Sometimes she had trouble opening her eyes to actually watch the films, but it was still a decadent pleasure to lie in bed and listen to the voices of the old stars—Greta Garbo, Leslie Howard, Myrna Loy, Fredric March, Paul Henreid, Ingrid Bergman—and the lush sound tracks that never left any doubt where the sad parts were; when there was peril, betrayal, frivolity, or tenderness; when a tragic loss or a joyful reunion was taking place.
Then, too, she learned a great deal by eavesdropping on Susan and Bruce's conversations when they thought she was asleep:
"We should start trying," Bruce half-whispered. Margaret could hear the voices of Charles Boyer and Irene Dunne in the background. "I have a whole stash of muscle mags waiting to get some use. We could have a Leo! Leos love to eat. Especially if they've been conceived by turkey baster."
Susan laughed feebly. "Not yet," she said. "Not until Margaret is . . ." She started to cry.
"You're taking wonderful care of her."
"So are you," Susan sniffled. Her voice put on a brave face. "You know, her not eating, it's not because your food isn't marvelous. It is. It's just. . . she can't. Their bodies—when they're this close, you know, this far along, they seem to understand instinctively that food . . ."
"I know, Suzy-Q. It's okay."
Susan started weeping again. "I don't think she's suffering too much, do you? Oh, bloody hell. This is why I gave up nursing in the first place."
"I think," Bruce said, in the exaggerated Southern accent that always signaled a joke, "it would tickle her no end to hear you've got a biscuit in the oven."
Susan laughed—from the sound of it, expelling a great deal of mucus in the process. "You don't think she'd consider me morally unfit? Unwed mother and all that. . ."
"An immaculate conception? Hell, no. Here. Blow."

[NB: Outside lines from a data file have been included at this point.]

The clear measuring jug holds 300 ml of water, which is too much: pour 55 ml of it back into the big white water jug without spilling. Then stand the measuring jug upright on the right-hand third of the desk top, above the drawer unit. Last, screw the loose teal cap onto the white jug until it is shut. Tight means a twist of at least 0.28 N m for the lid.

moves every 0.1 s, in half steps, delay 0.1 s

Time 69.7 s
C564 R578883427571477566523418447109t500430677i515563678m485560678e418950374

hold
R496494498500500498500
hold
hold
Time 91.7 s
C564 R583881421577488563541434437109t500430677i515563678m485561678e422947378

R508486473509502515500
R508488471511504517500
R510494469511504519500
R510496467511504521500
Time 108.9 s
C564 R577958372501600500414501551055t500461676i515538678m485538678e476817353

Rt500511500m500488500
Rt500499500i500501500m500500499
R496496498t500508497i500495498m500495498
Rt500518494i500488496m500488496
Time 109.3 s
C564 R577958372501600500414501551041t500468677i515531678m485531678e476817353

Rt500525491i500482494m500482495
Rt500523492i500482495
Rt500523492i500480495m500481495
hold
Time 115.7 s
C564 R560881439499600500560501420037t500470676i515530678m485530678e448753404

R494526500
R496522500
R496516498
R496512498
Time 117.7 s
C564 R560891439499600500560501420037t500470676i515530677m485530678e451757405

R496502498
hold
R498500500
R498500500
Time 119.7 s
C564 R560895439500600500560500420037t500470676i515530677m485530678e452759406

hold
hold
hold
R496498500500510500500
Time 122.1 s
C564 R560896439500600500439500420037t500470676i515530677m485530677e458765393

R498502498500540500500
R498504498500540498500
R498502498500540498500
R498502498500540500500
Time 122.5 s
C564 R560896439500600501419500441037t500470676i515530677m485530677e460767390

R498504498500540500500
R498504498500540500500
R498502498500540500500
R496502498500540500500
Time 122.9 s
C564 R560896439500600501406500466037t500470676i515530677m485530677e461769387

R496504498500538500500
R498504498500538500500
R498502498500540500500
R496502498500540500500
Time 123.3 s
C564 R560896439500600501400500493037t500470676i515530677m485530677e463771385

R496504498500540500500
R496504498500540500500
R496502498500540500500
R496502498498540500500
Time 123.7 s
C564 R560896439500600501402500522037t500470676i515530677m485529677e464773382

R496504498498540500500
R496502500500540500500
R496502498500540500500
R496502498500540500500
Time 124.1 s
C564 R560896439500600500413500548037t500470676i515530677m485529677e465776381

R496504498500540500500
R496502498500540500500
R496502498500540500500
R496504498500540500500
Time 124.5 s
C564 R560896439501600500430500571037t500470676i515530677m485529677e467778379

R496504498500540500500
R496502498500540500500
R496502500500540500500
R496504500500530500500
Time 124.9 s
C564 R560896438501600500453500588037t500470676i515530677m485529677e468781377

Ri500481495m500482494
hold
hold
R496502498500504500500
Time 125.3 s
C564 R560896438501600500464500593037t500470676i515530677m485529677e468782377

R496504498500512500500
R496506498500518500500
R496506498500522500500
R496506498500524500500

Margaret's mother and Daniel were often at her side, munching on popcorn, gummy bears, Junior Mints, and nonpareils. Their appetites were just fine. Thankfully, they didn't talk much. They seemed to enjoy the films as much as she did—although Daniel sometimes griped at what he called "the mushy parts."
Yuk
!
Gross! They're KISSING! I'm glad
I
never had to do that.
You're so right, sweetie,
Margaret's mother said.
In my opinion, all that nonsense is wildly overrated. You didn't miss a thing.
You two,
Margaret scoffed.
No sense of romance.
Every day, Wanda wheeled in the serving cart and fed her small mouthfuls of soup, if she could tolerate it, pureed fruit, sips of herbal tea. She also used this time to share sketches, paintings, and models of whatever projects she was involved in—the room was full of these— and often she surprised Margaret with some delightful whimsy: a mosaic portrait of Daniel, modeled on his last school picture and assembled out of buttons, beach glass, beads, and marbles in all the colors of a candy store; a tesseraed clock set to Paris time, its face framed, raylike, with dozens of tiny souvenir shop Eiffel Towers; a functional teapot decorated with little-boy treasures, things of Daniel's that Wanda had unboxed after Margaret gave her the key to the upstairs floor of the carriage house: race cars, action figures, LEGOs, coins, dominoes, dice. A tin kazoo.
Wanda had several small-scale commissions going, and recently she'd received grant money to begin another large work, her biggest yet. On the day she arrived to unveil the plans, she seemed oddly reticent.